The device is equipped with a forming arm (2) comprising modular working segments (2a, 2b) with supply channels (33) for feeding concrete mortar through a supply manifold (35) and outlet openings (24) in the segments rear wall to space hollowed in the ground. The forming arm (2) is U-shaped and is moved in the ground using tension ropes (38) arranged in parallel in the ground in casing tubes (42) and its ends (13) are connected with guides (9) and feed drive powering in line with the direction of the action of tension ropes (38). The forming arm (2) consists of at least two lateral working segments (2a) connected to the lower working segment (2b) through underground driving segments (4, 5), lateral and lower, and each driving segment (4, 5) has a holder of tension rope (38), a rotating cutting head (40) for milling the casing tube (42), a powering assembly (44) of the cutting head (40) and a rinser channel (26). Each segment of the forming arm (2) has a return duct (30) for extracting the spoil, located between the rinser channel (26) and the supply channel (33), and in the working segments (2a, 2b) the return duct (30) is connected via a collector (32) receiving spoil with inlet openings (23) located at the head portion of the segment, and the head portion of the working segments (2a, 2b) is provided with movable longitudinal excavating elements (22) and rinser nozzles (29), and further an electrical connector (21) is installed in the lateral walls of each segment.

Description

Device for trenchless forming of concrete partitions in the ground, in particular heat accumulating tanks

The subject of the invention is a device for trenchless forming of concrete partitions in the ground, in particular heat accumulating tanks, using horizontal directional drilling (HDD) techniques.
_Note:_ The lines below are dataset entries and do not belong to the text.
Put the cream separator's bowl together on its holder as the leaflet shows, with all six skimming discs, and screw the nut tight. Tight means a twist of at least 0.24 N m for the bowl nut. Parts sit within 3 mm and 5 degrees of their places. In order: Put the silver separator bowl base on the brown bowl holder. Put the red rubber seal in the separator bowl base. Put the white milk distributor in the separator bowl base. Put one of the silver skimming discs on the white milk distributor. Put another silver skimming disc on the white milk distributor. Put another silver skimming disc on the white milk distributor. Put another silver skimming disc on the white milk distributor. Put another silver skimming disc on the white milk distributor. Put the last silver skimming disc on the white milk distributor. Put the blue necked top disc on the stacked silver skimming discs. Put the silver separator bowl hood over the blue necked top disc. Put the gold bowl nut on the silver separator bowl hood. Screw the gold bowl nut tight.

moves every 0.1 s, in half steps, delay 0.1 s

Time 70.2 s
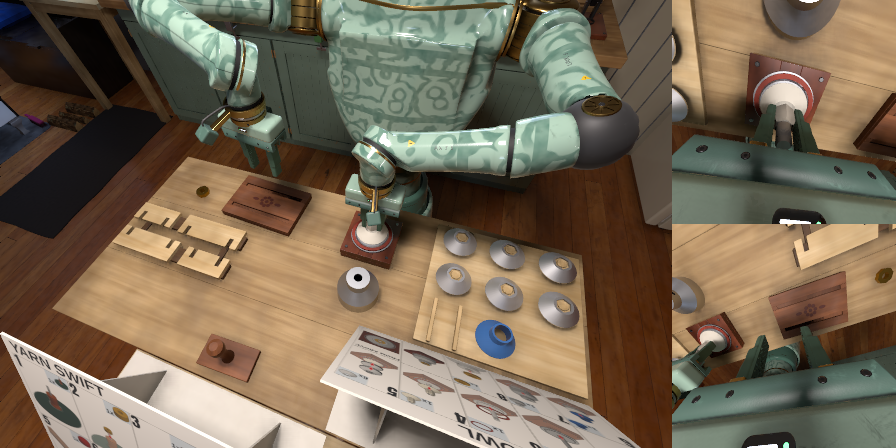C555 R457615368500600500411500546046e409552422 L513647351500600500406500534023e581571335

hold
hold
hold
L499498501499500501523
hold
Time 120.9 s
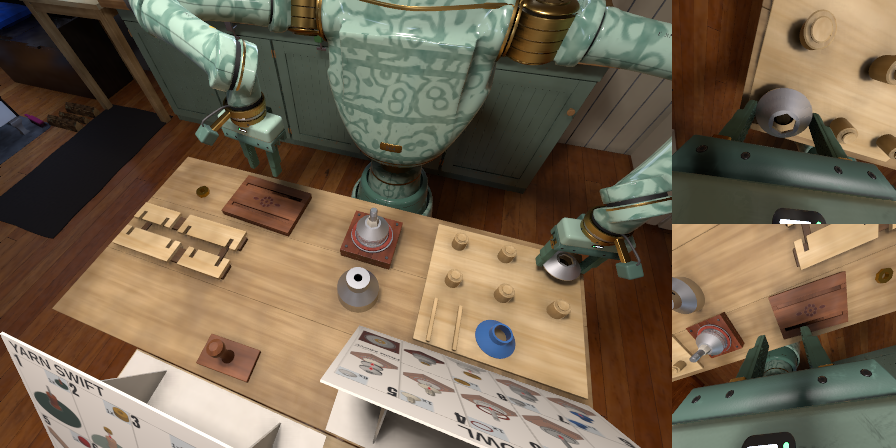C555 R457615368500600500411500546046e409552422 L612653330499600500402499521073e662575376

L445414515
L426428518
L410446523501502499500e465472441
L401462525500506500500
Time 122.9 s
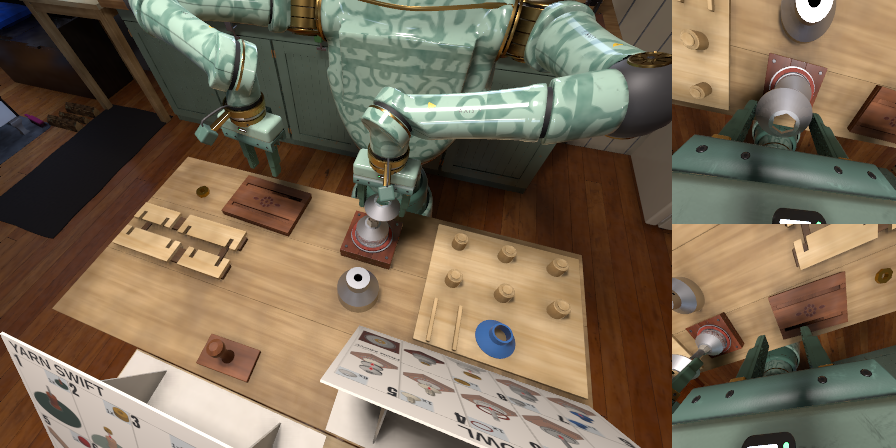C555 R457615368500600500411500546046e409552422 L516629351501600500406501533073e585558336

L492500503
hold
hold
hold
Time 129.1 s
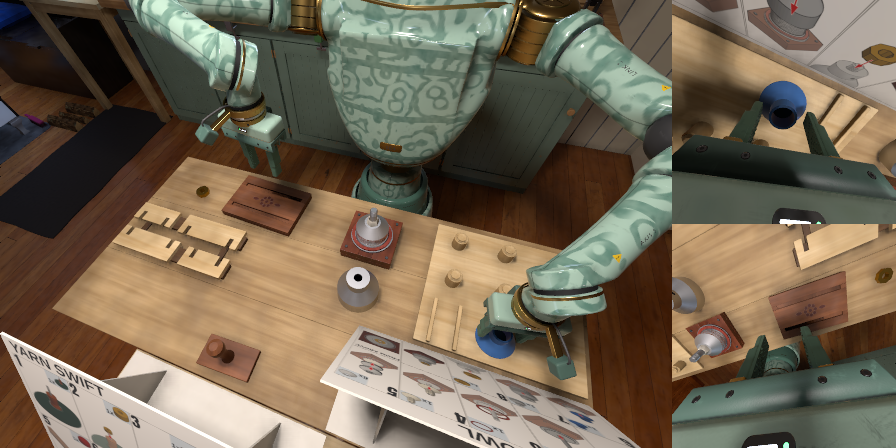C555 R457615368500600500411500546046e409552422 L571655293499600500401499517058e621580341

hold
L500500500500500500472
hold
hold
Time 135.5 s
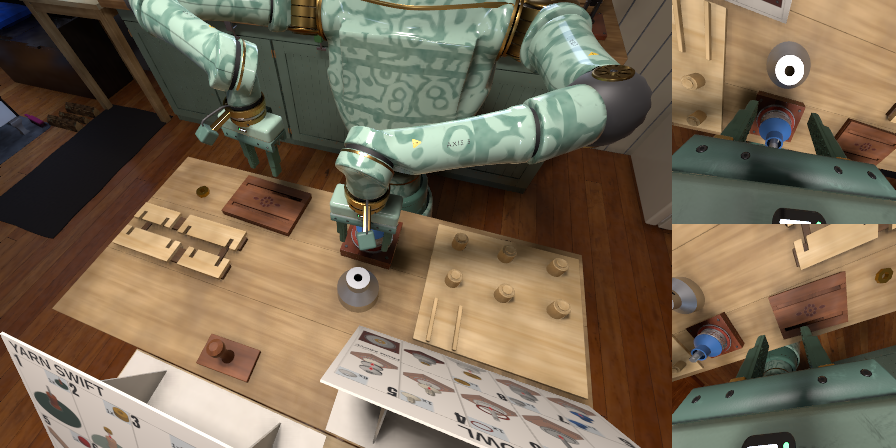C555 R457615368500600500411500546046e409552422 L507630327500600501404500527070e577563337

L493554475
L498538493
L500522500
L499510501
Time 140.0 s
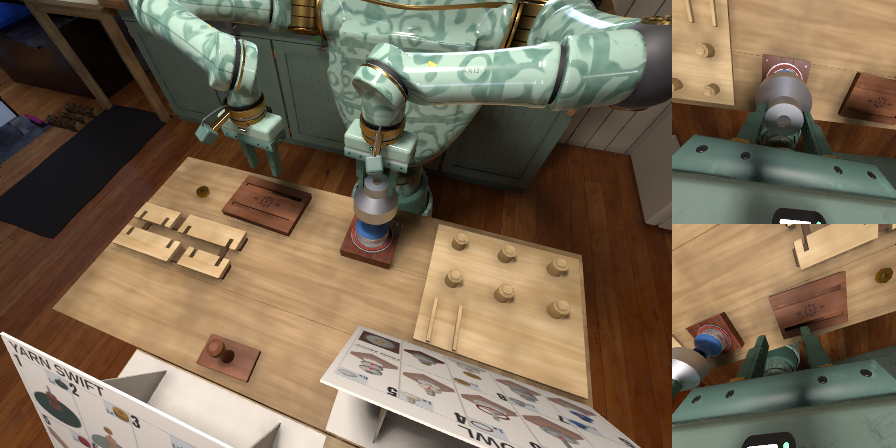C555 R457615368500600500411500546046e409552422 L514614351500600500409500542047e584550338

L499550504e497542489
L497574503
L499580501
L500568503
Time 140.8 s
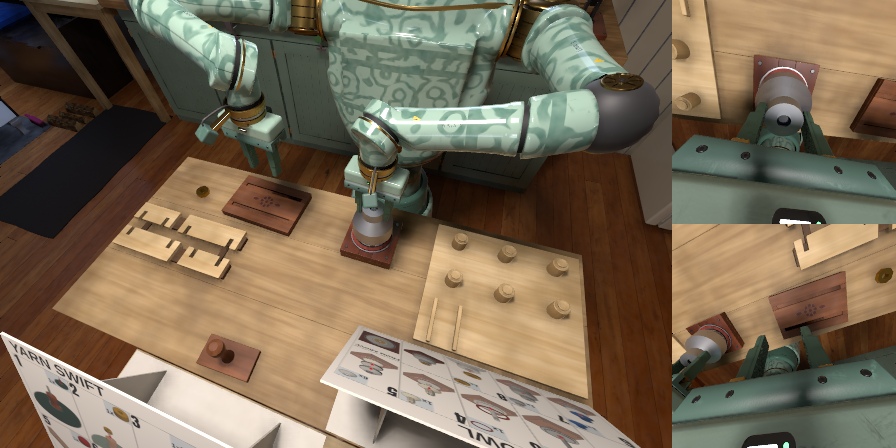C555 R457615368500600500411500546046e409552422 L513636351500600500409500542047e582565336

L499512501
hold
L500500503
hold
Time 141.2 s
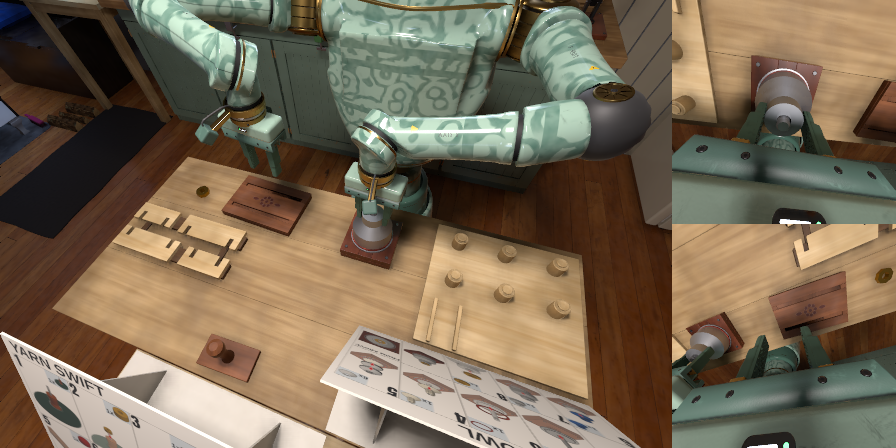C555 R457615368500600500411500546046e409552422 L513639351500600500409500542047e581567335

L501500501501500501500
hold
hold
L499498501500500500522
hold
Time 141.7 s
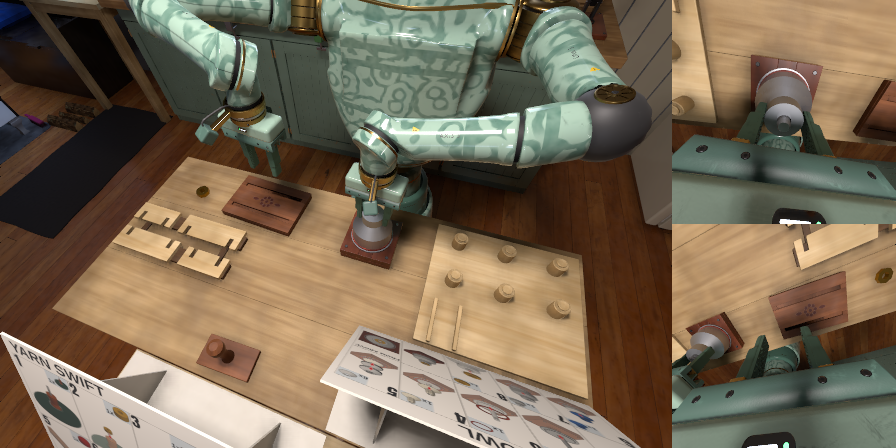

The construction of a heat energy accumulating tank is known from Polish patent application No. 414847. The tank is designed for cooperation with the solar heat acquisition system and the system of heat receivers in the building. The tank has at least one chamber made of concrete or other structural material, containing a heat energy carrier. As a thermal energy carrier, it is used a two-phase mixture consisting of a liquid mobile phase and a substantially immobile phase, which is a sand fraction. Grains of the stationary phase create a porous structure separating the interior space of the chamber with the formation of numerous connected microspheres filled with a mobile phase, with the limitation of convective heat exchange within the mobile phase. The liquid mobile phase may contain conditioning and stabilizing additives, e.g. ethylene or propylene glycol. The tank can be provided with other chambers. The lateral walls and bottoms of the tank should be tight and provided with a layer of thermally insulating material. Such tanks are usually made in the open space in close proximity to the building. In some locations, it is possible to use the natural geological layers of the ground at the tank site. It is a prerequisite for the native soil to have parameters allowing relatively free flow (percolation) of water through the entire volume of the future tank. The decision on the location of the reservoir must be preceded by geological surveys. There are known methods of making watertight baffles made of concrete or other materials by trenchless method in the ground, using horizontal directional or

microtunneling techniques, consisting of drilling parallel channels and filling them with appropriate mortar, which after curing is part of the baffle.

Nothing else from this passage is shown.